= Example choice =

Teaching method

Example choice is a teaching method that aims to highlight the connection between formal principles of mathematics and science and their relevance for everyday life, in order to make school instruction a relevant experience for the child.

In traditional teaching, formal principles (laws, formula, problem solving procedures) in mathematics and science are often taught abstractly and then illustrated by an example. In example choice, by contrast, students are given multiple example tasks that all can be solved using the formal principle. The examples pertain to different topics, and each student is instructed to choose the most interesting example, which is then used to explain the formal principle.

The method has been developed and explored at the University of Bergen, and was called for by John Dewey in his 1899 book The School and Society. For Dewey, connecting instructional content to everyday life was the only legitimate way to make things interesting, as noted in his essay "Interest and Effort".

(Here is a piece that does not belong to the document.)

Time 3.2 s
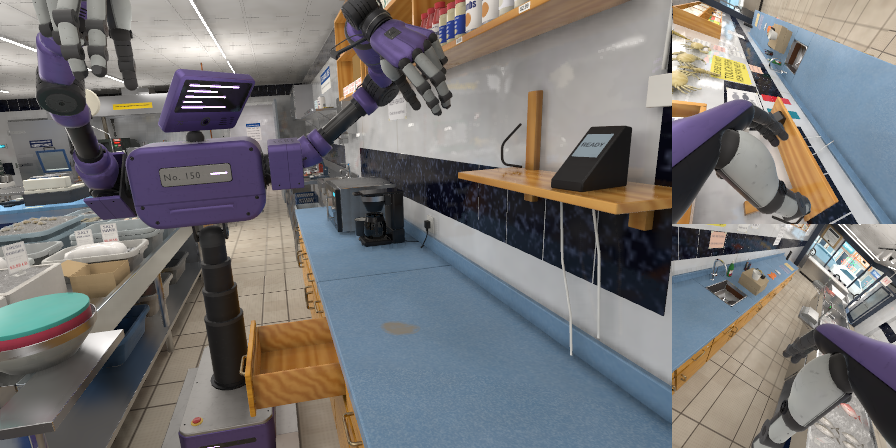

Example choice can be difficult to use in traditional teaching because teachers often do not know the interests of their students. Even if they know these interests, a teacher would need much time and effort to find examples. With new technologies, teachers and students can help build a database of examples that users can retrieve when the formal principle has to be learned.

==Example==
When teaching the joint probability of two independent events, teachers often explain the abstract procedure (p_{1} * p_{2}) first and illustrate this procedure with an example (e.g., throwing a die twice). In example choice, by contrast, teachers first collect or construct examples from topics that are of potential interest to high school students, such as contracting hereditary diseases, contraception, or winning in a two-step lottery to meet one's favorite artist. After the students selected the example that interests them most, they are given a problem related to the chosen example that they have to try to solve. After the solution attempt, the principle behind the joint probability of two independent events will be explained, using the chosen example. Teachers may then use the other examples in order to deepen the understanding of joint probabilities, such as through the use of worked examples.

==Outcomes==
A study observed that example choice increased interest in learning an abstract principle, and participants in the study invested more time to learn. In other words, students are the producers of learning.

One study by Perkins, Gratny, Adams, Finkelstein, and Wieman found that interest in physics declined during a semester-long introductory calculus-based mechanics course. Whereas 19% of the students reported increased interest in physics, 45% reported that their interest in physics decreased. When interest increased, the leading reason was that students reported to see a connection between physics and the real world.